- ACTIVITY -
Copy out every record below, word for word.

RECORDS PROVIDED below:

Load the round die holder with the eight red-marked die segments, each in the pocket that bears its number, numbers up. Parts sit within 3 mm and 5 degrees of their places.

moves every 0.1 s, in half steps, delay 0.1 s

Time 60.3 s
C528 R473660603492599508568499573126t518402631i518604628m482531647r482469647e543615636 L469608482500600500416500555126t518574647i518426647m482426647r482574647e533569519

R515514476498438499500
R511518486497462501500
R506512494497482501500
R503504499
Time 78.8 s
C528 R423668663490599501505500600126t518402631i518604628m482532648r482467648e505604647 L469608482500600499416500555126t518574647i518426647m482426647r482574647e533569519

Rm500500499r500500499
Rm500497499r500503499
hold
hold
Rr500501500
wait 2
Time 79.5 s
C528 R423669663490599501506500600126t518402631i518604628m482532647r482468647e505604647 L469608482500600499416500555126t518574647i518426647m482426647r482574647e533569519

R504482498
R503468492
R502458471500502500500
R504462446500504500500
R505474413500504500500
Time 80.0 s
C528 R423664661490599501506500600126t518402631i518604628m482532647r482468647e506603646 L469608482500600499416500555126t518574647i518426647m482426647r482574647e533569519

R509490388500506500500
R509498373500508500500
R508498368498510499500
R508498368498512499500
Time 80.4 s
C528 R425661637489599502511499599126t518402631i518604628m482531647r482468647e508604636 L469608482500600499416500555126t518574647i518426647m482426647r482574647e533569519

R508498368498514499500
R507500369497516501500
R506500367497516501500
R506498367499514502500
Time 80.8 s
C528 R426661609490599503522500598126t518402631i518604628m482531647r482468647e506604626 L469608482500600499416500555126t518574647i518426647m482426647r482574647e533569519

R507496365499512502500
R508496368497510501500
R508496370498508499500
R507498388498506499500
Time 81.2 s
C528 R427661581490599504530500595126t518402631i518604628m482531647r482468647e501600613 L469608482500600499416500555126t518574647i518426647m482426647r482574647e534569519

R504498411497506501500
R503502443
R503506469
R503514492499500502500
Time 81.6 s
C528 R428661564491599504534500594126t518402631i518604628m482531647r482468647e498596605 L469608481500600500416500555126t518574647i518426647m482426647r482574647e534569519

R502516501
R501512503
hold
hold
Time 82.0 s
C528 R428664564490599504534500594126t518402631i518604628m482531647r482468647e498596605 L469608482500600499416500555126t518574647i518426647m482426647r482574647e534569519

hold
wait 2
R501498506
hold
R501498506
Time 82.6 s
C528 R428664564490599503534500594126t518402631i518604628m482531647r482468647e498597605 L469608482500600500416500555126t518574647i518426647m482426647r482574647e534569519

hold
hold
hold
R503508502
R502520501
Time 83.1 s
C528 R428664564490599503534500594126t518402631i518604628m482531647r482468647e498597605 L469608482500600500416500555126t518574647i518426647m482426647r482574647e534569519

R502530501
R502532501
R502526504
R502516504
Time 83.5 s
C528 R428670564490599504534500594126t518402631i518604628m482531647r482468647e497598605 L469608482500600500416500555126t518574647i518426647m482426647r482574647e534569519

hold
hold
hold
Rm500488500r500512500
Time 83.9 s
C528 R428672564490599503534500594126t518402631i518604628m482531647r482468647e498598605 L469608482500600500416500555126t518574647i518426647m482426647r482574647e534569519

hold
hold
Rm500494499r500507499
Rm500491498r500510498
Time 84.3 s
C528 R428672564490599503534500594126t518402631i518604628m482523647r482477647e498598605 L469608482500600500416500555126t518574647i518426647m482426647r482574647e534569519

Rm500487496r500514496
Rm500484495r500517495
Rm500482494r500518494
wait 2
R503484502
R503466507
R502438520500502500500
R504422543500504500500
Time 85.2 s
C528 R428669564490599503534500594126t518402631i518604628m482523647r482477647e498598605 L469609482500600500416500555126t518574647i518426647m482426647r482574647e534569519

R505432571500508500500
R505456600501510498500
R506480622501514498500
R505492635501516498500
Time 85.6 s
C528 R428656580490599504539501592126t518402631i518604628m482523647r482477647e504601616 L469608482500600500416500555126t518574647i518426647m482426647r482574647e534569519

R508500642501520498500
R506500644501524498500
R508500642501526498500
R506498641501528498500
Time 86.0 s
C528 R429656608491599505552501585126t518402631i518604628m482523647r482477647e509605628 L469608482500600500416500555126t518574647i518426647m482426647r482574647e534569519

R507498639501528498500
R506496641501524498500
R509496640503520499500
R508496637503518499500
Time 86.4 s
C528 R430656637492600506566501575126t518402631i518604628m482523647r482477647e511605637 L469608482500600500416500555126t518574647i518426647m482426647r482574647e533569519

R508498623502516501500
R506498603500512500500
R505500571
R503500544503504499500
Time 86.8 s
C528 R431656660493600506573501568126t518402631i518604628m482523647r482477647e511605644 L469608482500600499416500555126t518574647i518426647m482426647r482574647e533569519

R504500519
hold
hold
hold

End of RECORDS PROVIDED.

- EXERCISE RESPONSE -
Load the round die holder with the eight red-marked die segments, each in the pocket that bears its number, numbers up. Parts sit within 3 mm and 5 degrees of their places.

moves every 0.1 s, in half steps, delay 0.1 s

Time 60.3 s
C528 R473660603492599508568499573126t518402631i518604628m482531647r482469647e543615636 L469608482500600500416500555126t518574647i518426647m482426647r482574647e533569519

R515514476498438499500
R511518486497462501500
R506512494497482501500
R503504499
Time 78.8 s
C528 R423668663490599501505500600126t518402631i518604628m482532648r482467648e505604647 L469608482500600499416500555126t518574647i518426647m482426647r482574647e533569519

Rm500500499r500500499
Rm500497499r500503499
hold
hold
Rr500501500
wait 2
Time 79.5 s
C528 R423669663490599501506500600126t518402631i518604628m482532647r482468647e505604647 L469608482500600499416500555126t518574647i518426647m482426647r482574647e533569519

R504482498
R503468492
R502458471500502500500
R504462446500504500500
R505474413500504500500
Time 80.0 s
C528 R423664661490599501506500600126t518402631i518604628m482532647r482468647e506603646 L469608482500600499416500555126t518574647i518426647m482426647r482574647e533569519

R509490388500506500500
R509498373500508500500
R508498368498510499500
R508498368498512499500
Time 80.4 s
C528 R425661637489599502511499599126t518402631i518604628m482531647r482468647e508604636 L469608482500600499416500555126t518574647i518426647m482426647r482574647e533569519

R508498368498514499500
R507500369497516501500
R506500367497516501500
R506498367499514502500
Time 80.8 s
C528 R426661609490599503522500598126t518402631i518604628m482531647r482468647e506604626 L469608482500600499416500555126t518574647i518426647m482426647r482574647e533569519

R507496365499512502500
R508496368497510501500
R508496370498508499500
R507498388498506499500
Time 81.2 s
C528 R427661581490599504530500595126t518402631i518604628m482531647r482468647e501600613 L469608482500600499416500555126t518574647i518426647m482426647r482574647e534569519

R504498411497506501500
R503502443
R503506469
R503514492499500502500
Time 81.6 s
C528 R428661564491599504534500594126t518402631i518604628m482531647r482468647e498596605 L469608481500600500416500555126t518574647i518426647m482426647r482574647e534569519

R502516501
R501512503
hold
hold
Time 82.0 s
C528 R428664564490599504534500594126t518402631i518604628m482531647r482468647e498596605 L469608482500600499416500555126t518574647i518426647m482426647r482574647e534569519

hold
wait 2
R501498506
hold
R501498506
Time 82.6 s
C528 R428664564490599503534500594126t518402631i518604628m482531647r482468647e498597605 L469608482500600500416500555126t518574647i518426647m482426647r482574647e534569519

hold
hold
hold
R503508502
R502520501
Time 83.1 s
C528 R428664564490599503534500594126t518402631i518604628m482531647r482468647e498597605 L469608482500600500416500555126t518574647i518426647m482426647r482574647e534569519

R502530501
R502532501
R502526504
R502516504
Time 83.5 s
C528 R428670564490599504534500594126t518402631i518604628m482531647r482468647e497598605 L469608482500600500416500555126t518574647i518426647m482426647r482574647e534569519

hold
hold
hold
Rm500488500r500512500
Time 83.9 s
C528 R428672564490599503534500594126t518402631i518604628m482531647r482468647e498598605 L469608482500600500416500555126t518574647i518426647m482426647r482574647e534569519

hold
hold
Rm500494499r500507499
Rm500491498r500510498
Time 84.3 s
C528 R428672564490599503534500594126t518402631i518604628m482523647r482477647e498598605 L469608482500600500416500555126t518574647i518426647m482426647r482574647e534569519

Rm500487496r500514496
Rm500484495r500517495
Rm500482494r500518494
wait 2
R503484502
R503466507
R502438520500502500500
R504422543500504500500
Time 85.2 s
C528 R428669564490599503534500594126t518402631i518604628m482523647r482477647e498598605 L469609482500600500416500555126t518574647i518426647m482426647r482574647e534569519

R505432571500508500500
R505456600501510498500
R506480622501514498500
R505492635501516498500
Time 85.6 s
C528 R428656580490599504539501592126t518402631i518604628m482523647r482477647e504601616 L469608482500600500416500555126t518574647i518426647m482426647r482574647e534569519

R508500642501520498500
R506500644501524498500
R508500642501526498500
R506498641501528498500
Time 86.0 s
C528 R429656608491599505552501585126t518402631i518604628m482523647r482477647e509605628 L469608482500600500416500555126t518574647i518426647m482426647r482574647e534569519

R507498639501528498500
R506496641501524498500
R509496640503520499500
R508496637503518499500
Time 86.4 s
C528 R430656637492600506566501575126t518402631i518604628m482523647r482477647e511605637 L469608482500600500416500555126t518574647i518426647m482426647r482574647e533569519

R508498623502516501500
R506498603500512500500
R505500571
R503500544503504499500
Time 86.8 s
C528 R431656660493600506573501568126t518402631i518604628m482523647r482477647e511605644 L469608482500600499416500555126t518574647i518426647m482426647r482574647e533569519

R504500519
hold
hold
hold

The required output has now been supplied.